Rodolphe Saade, the chief executive of French liner giant CMA CGM, took centre stage in the Chinese media last week when he officially inked orders for 16 dual-fuel container ship newbuildings with China State Shipbuilding Corp (CSSC).
Saade, who was part of a delegation accompanying French President Emmanuel Macron’s trip to China, personally signed the contracts worth CNY 21bn ($3bn) for 12 methanol dual-fuelled, 15,000-teu vessels and four LNG dual-fuelled, 23,000-teu ultra-large container ships.
Worth CNY 21bn ($3bn) in total, it was touted as the largest single newbuilding deal that CSSC has received.
However, despite the hype surrounding last week’s signing ceremony, TradeWinds can report that a six-ship order for 15,000-teu methanol dual-fuelled container ships at Jiangnan Shipyard was the only fresh order placed.
The other vessels included in the tally were ordered by CMA CGM in 2022 but the contracts were never formally announced until last week.
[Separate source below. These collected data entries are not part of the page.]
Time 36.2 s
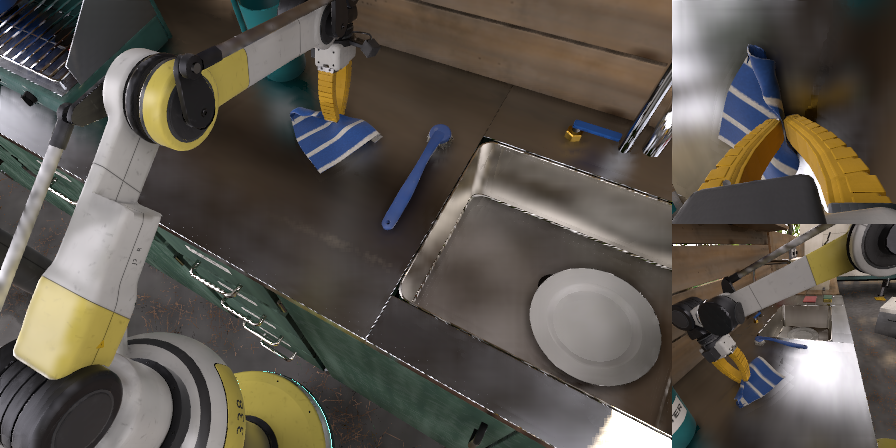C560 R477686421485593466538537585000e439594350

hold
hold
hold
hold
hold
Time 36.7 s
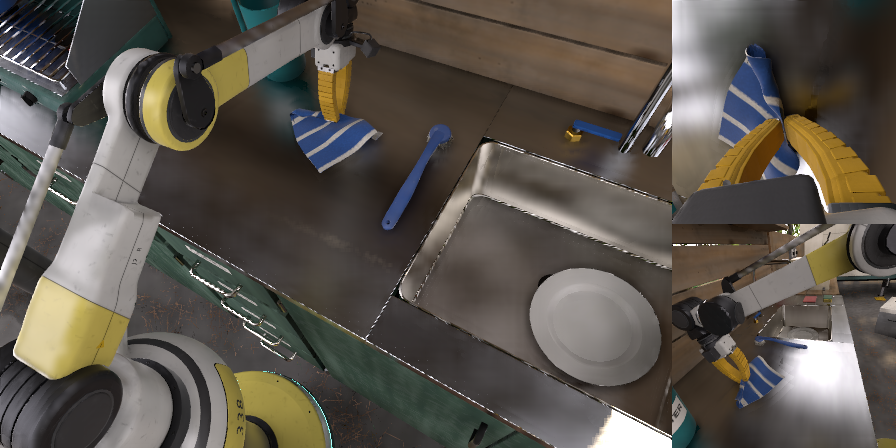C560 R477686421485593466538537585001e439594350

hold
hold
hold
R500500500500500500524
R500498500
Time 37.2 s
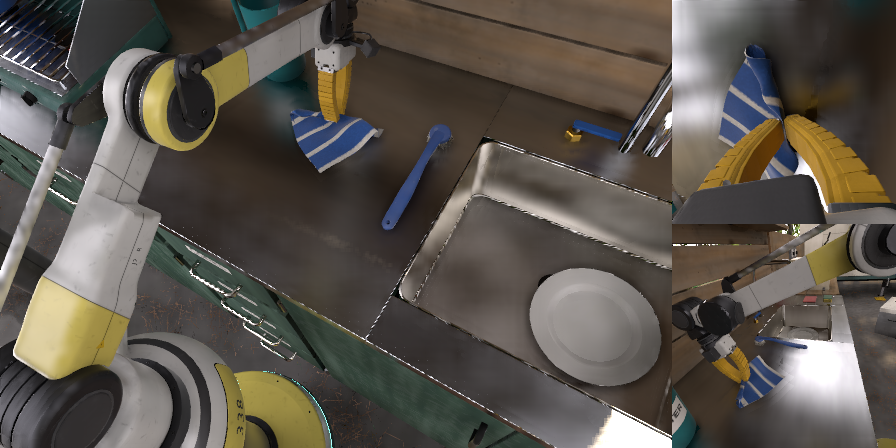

TradeWinds first revealed the order for four 23,000-teu newbuildings placed at Hudong-Zhonghua Shipbuilding (Group) in November last year, and the contract for six 15,000-teu methanol dual-fuelled container ships placed at Dalian Shipbuilding Industry Co (DSIC) in June last year.
Jiangnan, Hudong-Zhonghua and DSIC are all part of CSSC.
The LNG dual-fuelled ultra-large vessels were reported to cost at least $250m per ship, while the methanol-fuelled 15,000-teu ships at DSIC were priced at about $175m each. All will be delivered in 2025 and 2026.
CMA CGM has been extremely active on the newbuilding front in recent years, and has 96 container ships on order in China and South Korea, according to VesselsValue data.
The bulk of these orders are in the post-panamax, new panamax and ultra-large size ranges.
At last week’s signing ceremony, Saade indicated that these newbuildings were ordered in part to grow CMA CGM’s capacity and replace older ships.
He noted that the global economy will grow annually at around 2% to 3%, which he believes will be able to absorb the capacity of the new vessels.
During the trip to China, Saade also signed a deal with Shanghai International Port Group (SIPG) to secure bunkering of bio-methanol and synthetic methanol, Le Marin reported.
Chinese shipowner Cosco, with 12 methanol-fuelled vessels on order, also clinched a similar deal with SIPG.
In March, Danish rival AP Moller-Maersk also signed a bunker deal with SIPG.
The two companies will work together at the port of Shanghai to develop vessel-to-vessel fuelling operations in time for the delivery of its new methanol-powered boxships from 2024.